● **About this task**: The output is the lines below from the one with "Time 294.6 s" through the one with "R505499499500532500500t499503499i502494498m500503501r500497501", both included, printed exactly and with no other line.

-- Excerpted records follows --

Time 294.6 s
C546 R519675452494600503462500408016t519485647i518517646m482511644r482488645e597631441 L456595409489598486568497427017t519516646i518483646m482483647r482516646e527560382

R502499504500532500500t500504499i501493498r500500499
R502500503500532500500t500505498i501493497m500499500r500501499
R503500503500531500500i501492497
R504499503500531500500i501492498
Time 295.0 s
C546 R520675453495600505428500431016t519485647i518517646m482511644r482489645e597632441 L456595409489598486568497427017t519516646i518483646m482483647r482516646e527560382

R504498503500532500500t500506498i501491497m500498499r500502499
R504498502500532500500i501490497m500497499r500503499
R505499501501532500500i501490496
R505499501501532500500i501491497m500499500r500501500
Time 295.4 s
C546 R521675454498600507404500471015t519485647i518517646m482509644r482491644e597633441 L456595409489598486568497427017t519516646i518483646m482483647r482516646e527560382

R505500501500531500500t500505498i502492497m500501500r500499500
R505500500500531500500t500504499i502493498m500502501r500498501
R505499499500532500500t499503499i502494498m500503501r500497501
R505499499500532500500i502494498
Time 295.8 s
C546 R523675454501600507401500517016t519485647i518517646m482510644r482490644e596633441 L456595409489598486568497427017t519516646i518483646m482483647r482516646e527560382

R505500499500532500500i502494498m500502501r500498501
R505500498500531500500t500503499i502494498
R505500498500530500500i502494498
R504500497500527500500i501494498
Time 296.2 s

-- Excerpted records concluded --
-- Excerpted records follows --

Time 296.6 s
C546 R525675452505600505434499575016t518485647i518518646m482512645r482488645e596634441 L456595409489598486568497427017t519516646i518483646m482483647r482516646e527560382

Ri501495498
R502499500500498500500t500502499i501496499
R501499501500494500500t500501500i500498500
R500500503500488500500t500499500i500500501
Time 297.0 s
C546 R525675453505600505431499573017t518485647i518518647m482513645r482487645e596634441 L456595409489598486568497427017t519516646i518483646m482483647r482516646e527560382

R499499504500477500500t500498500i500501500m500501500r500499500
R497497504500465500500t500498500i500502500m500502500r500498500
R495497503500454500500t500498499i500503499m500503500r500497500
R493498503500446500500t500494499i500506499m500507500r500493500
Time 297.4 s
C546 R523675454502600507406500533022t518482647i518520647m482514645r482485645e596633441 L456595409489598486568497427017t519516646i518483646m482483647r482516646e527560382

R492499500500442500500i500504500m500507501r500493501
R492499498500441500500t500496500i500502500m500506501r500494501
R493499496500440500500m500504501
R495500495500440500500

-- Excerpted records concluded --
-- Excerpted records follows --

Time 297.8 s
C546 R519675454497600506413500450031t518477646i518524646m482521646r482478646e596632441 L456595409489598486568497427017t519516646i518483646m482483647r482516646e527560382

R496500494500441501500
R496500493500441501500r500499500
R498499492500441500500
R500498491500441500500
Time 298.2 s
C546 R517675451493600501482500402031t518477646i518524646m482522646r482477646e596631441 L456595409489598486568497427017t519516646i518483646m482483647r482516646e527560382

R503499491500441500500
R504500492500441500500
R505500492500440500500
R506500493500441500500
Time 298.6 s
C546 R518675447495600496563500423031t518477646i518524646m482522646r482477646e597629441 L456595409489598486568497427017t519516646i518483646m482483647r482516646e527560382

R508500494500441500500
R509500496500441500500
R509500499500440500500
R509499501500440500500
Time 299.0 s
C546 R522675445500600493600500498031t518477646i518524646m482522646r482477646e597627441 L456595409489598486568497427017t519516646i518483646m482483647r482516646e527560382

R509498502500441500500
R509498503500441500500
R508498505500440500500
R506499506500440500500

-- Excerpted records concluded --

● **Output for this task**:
Time 294.6 s
C546 R519675452494600503462500408016t519485647i518517646m482511644r482488645e597631441 L456595409489598486568497427017t519516646i518483646m482483647r482516646e527560382

R502499504500532500500t500504499i501493498r500500499
R502500503500532500500t500505498i501493497m500499500r500501499
R503500503500531500500i501492497
R504499503500531500500i501492498
Time 295.0 s
C546 R520675453495600505428500431016t519485647i518517646m482511644r482489645e597632441 L456595409489598486568497427017t519516646i518483646m482483647r482516646e527560382

R504498503500532500500t500506498i501491497m500498499r500502499
R504498502500532500500i501490497m500497499r500503499
R505499501501532500500i501490496
R505499501501532500500i501491497m500499500r500501500
Time 295.4 s
C546 R521675454498600507404500471015t519485647i518517646m482509644r482491644e597633441 L456595409489598486568497427017t519516646i518483646m482483647r482516646e527560382

R505500501500531500500t500505498i502492497m500501500r500499500
R505500500500531500500t500504499i502493498m500502501r500498501
R505499499500532500500t499503499i502494498m500503501r500497501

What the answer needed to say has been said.